His grin disappeared, and he came back to the present, tearing his eyes away from the documents in the back room. His brow furrowed. He was so angry with himself. He ended up forgetting almost everything she tried to teach him after he was resurrected, and couldn't even write a threatening letter to that disgusting bastard young daimyo who had turned on him and everyone else close to him so horribly that day. Renkotsu still had to handle the communications. But...at least he tried to write something down before the rest of his men caught up with him.

He turned his face quickly toward the west, and became a little dizzy again. He exhaled and inhaled quickly and deeply in agony for a while to try and keep the little blood left in his body flowing. He simply wouldn't make it much farther from here without collapsing. He had to slap the doorframe with a hand to keep himself from falling over right now, and his arm, his very badly bruised hip, in fact, his whole body, were all begging for mercy.

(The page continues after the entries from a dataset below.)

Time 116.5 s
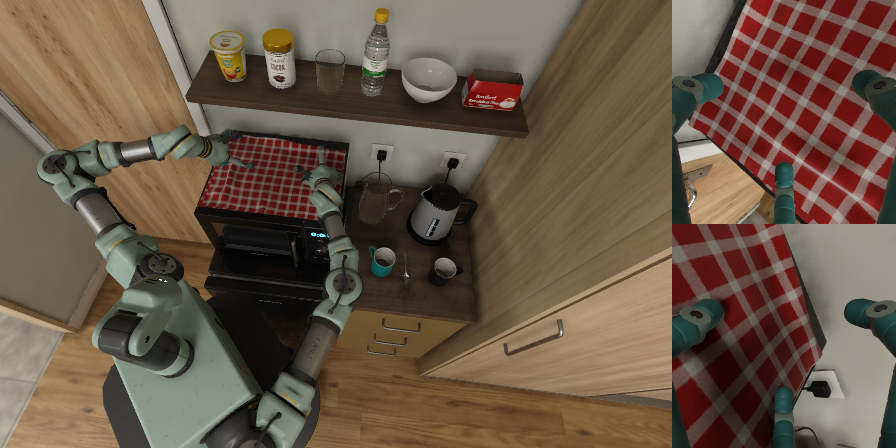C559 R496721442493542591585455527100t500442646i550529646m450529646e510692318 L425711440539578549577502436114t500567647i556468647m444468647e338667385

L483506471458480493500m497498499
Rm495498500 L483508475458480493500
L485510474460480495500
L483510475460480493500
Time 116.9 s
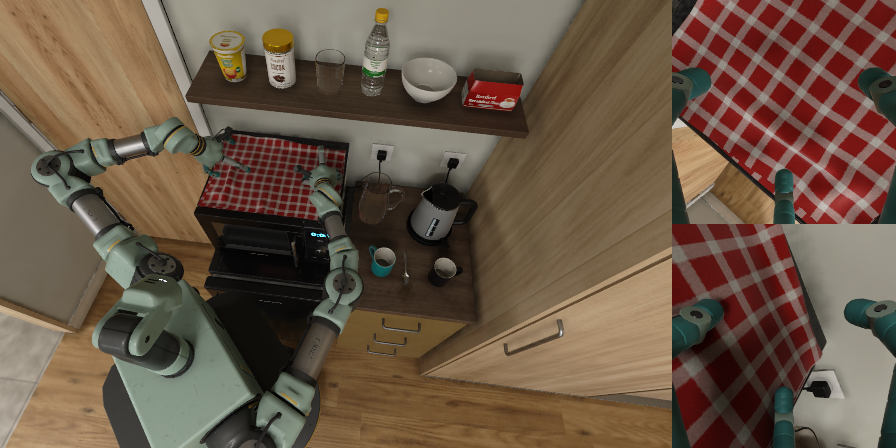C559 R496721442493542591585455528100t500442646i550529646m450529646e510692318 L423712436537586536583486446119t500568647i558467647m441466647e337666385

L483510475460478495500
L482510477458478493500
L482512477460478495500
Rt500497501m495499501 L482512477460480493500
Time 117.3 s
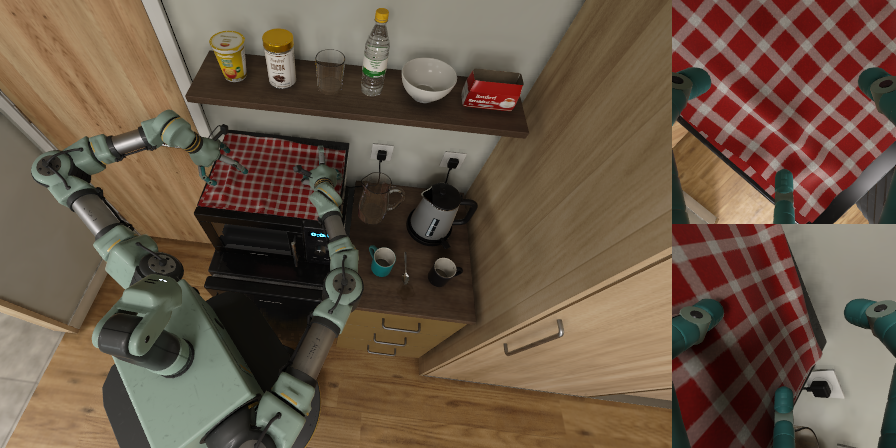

His heart had to beg for mercy, too...for what happened that day, over there to the west, and here, at this cottage. It begged for Bankotsu to forget it all...it pleaded and whimpered. But to no avail.

Memories came rushing back faster than he could handle now, and it made him angrier...and dizzier, and weaker...

Now that he was so utterly alone, and there was no one and nothing to help distract him from them, they played themselves out all over again.

That fucking daimyo, damn him to hell.